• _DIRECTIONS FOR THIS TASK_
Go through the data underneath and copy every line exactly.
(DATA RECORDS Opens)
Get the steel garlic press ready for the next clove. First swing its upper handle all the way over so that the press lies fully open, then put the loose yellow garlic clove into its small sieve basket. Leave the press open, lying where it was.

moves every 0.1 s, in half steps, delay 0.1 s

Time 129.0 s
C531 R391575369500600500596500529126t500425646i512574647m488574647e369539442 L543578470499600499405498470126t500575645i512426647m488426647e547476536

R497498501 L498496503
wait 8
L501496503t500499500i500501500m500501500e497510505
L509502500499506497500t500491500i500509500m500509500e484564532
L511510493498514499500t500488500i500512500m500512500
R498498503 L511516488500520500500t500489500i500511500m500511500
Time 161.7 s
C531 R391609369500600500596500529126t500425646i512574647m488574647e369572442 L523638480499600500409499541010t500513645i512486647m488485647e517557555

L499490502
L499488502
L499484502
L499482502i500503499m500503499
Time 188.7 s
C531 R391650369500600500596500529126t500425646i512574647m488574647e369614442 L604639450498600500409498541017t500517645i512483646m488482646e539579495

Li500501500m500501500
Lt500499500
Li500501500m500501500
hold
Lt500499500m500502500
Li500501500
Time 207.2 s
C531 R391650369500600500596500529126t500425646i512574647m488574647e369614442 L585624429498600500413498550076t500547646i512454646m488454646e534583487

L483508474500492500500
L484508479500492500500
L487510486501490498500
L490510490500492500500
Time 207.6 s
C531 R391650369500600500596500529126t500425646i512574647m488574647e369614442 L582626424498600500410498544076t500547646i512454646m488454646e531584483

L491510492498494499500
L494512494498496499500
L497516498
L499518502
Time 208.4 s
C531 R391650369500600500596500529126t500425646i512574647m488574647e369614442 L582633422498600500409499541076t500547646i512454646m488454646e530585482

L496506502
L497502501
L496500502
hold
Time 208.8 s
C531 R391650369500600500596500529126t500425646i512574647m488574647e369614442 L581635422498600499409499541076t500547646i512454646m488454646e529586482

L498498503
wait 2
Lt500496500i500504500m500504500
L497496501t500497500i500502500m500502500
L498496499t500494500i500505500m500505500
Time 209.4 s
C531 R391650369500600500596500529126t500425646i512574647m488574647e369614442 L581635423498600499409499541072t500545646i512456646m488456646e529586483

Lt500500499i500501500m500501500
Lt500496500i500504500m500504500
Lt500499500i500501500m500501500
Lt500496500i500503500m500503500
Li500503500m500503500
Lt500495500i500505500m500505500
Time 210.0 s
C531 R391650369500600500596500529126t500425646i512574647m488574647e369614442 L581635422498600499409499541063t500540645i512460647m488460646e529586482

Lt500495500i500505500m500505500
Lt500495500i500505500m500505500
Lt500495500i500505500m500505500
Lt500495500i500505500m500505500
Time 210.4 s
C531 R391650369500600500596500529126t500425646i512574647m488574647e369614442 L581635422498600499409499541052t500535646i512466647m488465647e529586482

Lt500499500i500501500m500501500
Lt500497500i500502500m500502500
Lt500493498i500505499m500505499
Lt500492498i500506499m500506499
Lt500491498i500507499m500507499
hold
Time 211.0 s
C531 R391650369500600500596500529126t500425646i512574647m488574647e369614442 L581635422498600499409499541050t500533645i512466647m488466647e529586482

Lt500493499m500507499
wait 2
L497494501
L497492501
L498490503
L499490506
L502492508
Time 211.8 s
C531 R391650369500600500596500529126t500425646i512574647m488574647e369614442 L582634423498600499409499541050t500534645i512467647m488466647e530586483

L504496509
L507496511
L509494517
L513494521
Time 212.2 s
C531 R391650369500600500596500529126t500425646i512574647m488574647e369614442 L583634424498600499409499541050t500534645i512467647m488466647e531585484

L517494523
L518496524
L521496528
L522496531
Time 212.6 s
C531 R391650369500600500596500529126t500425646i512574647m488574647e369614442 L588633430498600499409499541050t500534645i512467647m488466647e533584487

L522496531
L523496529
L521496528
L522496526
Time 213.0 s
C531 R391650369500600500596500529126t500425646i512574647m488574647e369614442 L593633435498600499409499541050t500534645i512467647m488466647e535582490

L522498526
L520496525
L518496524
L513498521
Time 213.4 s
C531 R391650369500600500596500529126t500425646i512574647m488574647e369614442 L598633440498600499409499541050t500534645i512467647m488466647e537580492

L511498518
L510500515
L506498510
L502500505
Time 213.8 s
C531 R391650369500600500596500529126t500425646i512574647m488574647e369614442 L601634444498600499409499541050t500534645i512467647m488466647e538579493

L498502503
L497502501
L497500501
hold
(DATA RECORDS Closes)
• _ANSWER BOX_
Get the steel garlic press ready for the next clove. First swing its upper handle all the way over so that the press lies fully open, then put the loose yellow garlic clove into its small sieve basket. Leave the press open, lying where it was.

moves every 0.1 s, in half steps, delay 0.1 s

Time 129.0 s
C531 R391575369500600500596500529126t500425646i512574647m488574647e369539442 L543578470499600499405498470126t500575645i512426647m488426647e547476536

R497498501 L498496503
wait 8
L501496503t500499500i500501500m500501500e497510505
L509502500499506497500t500491500i500509500m500509500e484564532
L511510493498514499500t500488500i500512500m500512500
R498498503 L511516488500520500500t500489500i500511500m500511500
Time 161.7 s
C531 R391609369500600500596500529126t500425646i512574647m488574647e369572442 L523638480499600500409499541010t500513645i512486647m488485647e517557555

L499490502
L499488502
L499484502
L499482502i500503499m500503499
Time 188.7 s
C531 R391650369500600500596500529126t500425646i512574647m488574647e369614442 L604639450498600500409498541017t500517645i512483646m488482646e539579495

Li500501500m500501500
Lt500499500
Li500501500m500501500
hold
Lt500499500m500502500
Li500501500
Time 207.2 s
C531 R391650369500600500596500529126t500425646i512574647m488574647e369614442 L585624429498600500413498550076t500547646i512454646m488454646e534583487

L483508474500492500500
L484508479500492500500
L487510486501490498500
L490510490500492500500
Time 207.6 s
C531 R391650369500600500596500529126t500425646i512574647m488574647e369614442 L582626424498600500410498544076t500547646i512454646m488454646e531584483

L491510492498494499500
L494512494498496499500
L497516498
L499518502
Time 208.4 s
C531 R391650369500600500596500529126t500425646i512574647m488574647e369614442 L582633422498600500409499541076t500547646i512454646m488454646e530585482

L496506502
L497502501
L496500502
hold
Time 208.8 s
C531 R391650369500600500596500529126t500425646i512574647m488574647e369614442 L581635422498600499409499541076t500547646i512454646m488454646e529586482

L498498503
wait 2
Lt500496500i500504500m500504500
L497496501t500497500i500502500m500502500
L498496499t500494500i500505500m500505500
Time 209.4 s
C531 R391650369500600500596500529126t500425646i512574647m488574647e369614442 L581635423498600499409499541072t500545646i512456646m488456646e529586483

Lt500500499i500501500m500501500
Lt500496500i500504500m500504500
Lt500499500i500501500m500501500
Lt500496500i500503500m500503500
Li500503500m500503500
Lt500495500i500505500m500505500
Time 210.0 s
C531 R391650369500600500596500529126t500425646i512574647m488574647e369614442 L581635422498600499409499541063t500540645i512460647m488460646e529586482

Lt500495500i500505500m500505500
Lt500495500i500505500m500505500
Lt500495500i500505500m500505500
Lt500495500i500505500m500505500
Time 210.4 s
C531 R391650369500600500596500529126t500425646i512574647m488574647e369614442 L581635422498600499409499541052t500535646i512466647m488465647e529586482

Lt500499500i500501500m500501500
Lt500497500i500502500m500502500
Lt500493498i500505499m500505499
Lt500492498i500506499m500506499
Lt500491498i500507499m500507499
hold
Time 211.0 s
C531 R391650369500600500596500529126t500425646i512574647m488574647e369614442 L581635422498600499409499541050t500533645i512466647m488466647e529586482

Lt500493499m500507499
wait 2
L497494501
L497492501
L498490503
L499490506
L502492508
Time 211.8 s
C531 R391650369500600500596500529126t500425646i512574647m488574647e369614442 L582634423498600499409499541050t500534645i512467647m488466647e530586483

L504496509
L507496511
L509494517
L513494521
Time 212.2 s
C531 R391650369500600500596500529126t500425646i512574647m488574647e369614442 L583634424498600499409499541050t500534645i512467647m488466647e531585484

L517494523
L518496524
L521496528
L522496531
Time 212.6 s
C531 R391650369500600500596500529126t500425646i512574647m488574647e369614442 L588633430498600499409499541050t500534645i512467647m488466647e533584487

L522496531
L523496529
L521496528
L522496526
Time 213.0 s
C531 R391650369500600500596500529126t500425646i512574647m488574647e369614442 L593633435498600499409499541050t500534645i512467647m488466647e535582490

L522498526
L520496525
L518496524
L513498521
Time 213.4 s
C531 R391650369500600500596500529126t500425646i512574647m488574647e369614442 L598633440498600499409499541050t500534645i512467647m488466647e537580492

L511498518
L510500515
L506498510
L502500505
Time 213.8 s
C531 R391650369500600500596500529126t500425646i512574647m488574647e369614442 L601634444498600499409499541050t500534645i512467647m488466647e538579493

L498502503
L497502501
L497500501
hold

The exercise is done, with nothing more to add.